Calliotropis calcarata explained

Calliotropis calcarata is a species of sea snail, a marine gastropod mollusk in the family Eucyclidae.

Description

The length of the shell reaches 11 mm.The shell has a depressedly conoidal shape. It is sharply keeled, with a flat base and large umbilicus. It is nacreous under a thin, transparent, yellowish-white layer. The 5½ whorls are slightly convex, especially the body whorl. The nucleus is smooth and shining.

The sculpture consists on the upper whorls of rather distant, radiating ribs, crossed about halfway by a spiral rib or keel, forming small, sharp tubercles where they cross each other. On the third whorl, another series of tubercles appears, at some distance from the deep suture. On the penultimate whorl, the number of rows of tubercles amounts to three and the suture is conspicuously crenulated by the keel, which rests on the body whorl. This whorl is adorned by 5 spiral rows of tubercles, of which the second from above is the smallest. Moreover, the keel is surmounted by short, conical, rather sharp spines of which 38 are visible, if seen from below. The base of the shell is nearly flat, more convex towards the aperture, with 7 spiral rows of beads on rounded lirae, and a row of stronger ones, bordering the umbilicus. Moreover, the whole body whorl is covered with irregular radiating wrinkles or riblets, instead of the regular ribs on the upper whorls. These ribs are especially conspicuous and more regular on the base, except towards the periphery where they form thinner, irregular wrinkles.

The umbilicus is pervious, funnel-shaped. Its walls has strong wrinkles. The aperture is rhombic. Its upper margin is regularly convex, not very thin, and thickened interiorly. It is separated from the basal margin by a groove, corresponding to the keel. The basal margin is convex, crenulated, thickened interiorly. The columellar margin is rather thick, concave in its upper part, and terminating in a sort of tooth below. The parietal wall is covered by a thick layer of enamel, thickened at its margin and connected to the columella by a broad, rounded tongue-shaped projection, covering part of theumbilicus, whose largest diameter, from the base of the columella to the opposite side, is about 2/5 of the diameter of the shell.

The thin operculum is horny, many-whorled, and concave at the outer side.
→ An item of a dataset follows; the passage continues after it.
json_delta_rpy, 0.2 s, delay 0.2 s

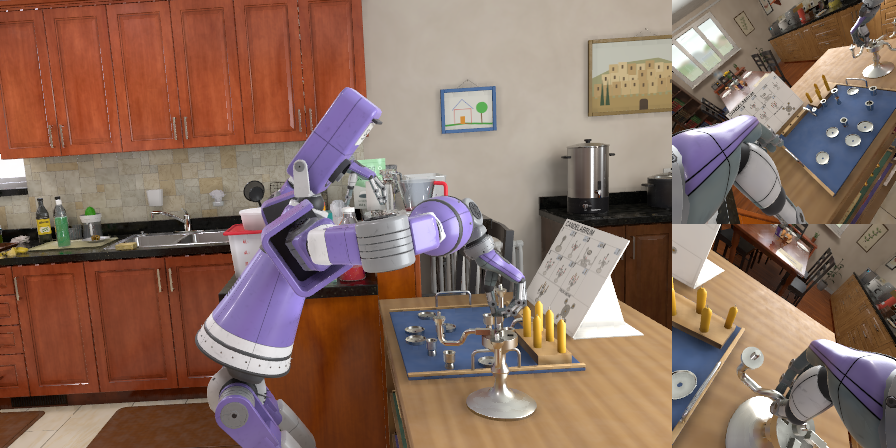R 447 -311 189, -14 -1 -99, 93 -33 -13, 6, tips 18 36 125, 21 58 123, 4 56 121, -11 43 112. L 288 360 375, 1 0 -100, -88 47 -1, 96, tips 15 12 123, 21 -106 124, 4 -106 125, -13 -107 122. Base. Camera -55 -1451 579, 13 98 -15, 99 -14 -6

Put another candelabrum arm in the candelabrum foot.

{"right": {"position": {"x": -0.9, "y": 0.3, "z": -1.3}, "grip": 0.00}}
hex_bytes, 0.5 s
The radula has the teeth in about 48 rows. The rhachidian tooth (R) has a rounded body, with crooked hooks at the angles of the very concave posterior margin, and is thickened by a plate of a triangular shape, with concave sides. The cusp is considerably narrower than the body, which is large in front. It has a sharp point and a few small denticles on each side; the body of the first lateral tooth is larger, subquadrate, with a sharply pointed cusp and a few smaller denticles The second one has a similar, but more elongated shape and a sharper cusp, also with a few smaller denticles. The third lateral is long and slender, strongly hooked, with denticles at the base of the cusp, and resembles more the uncini. Of the uncini the outer ones have a toothed margin, the outermost is broader with many small denticles.[1]

Distribution

This marine species occurs off Indonesia, the Philippines and the Solomon Islands.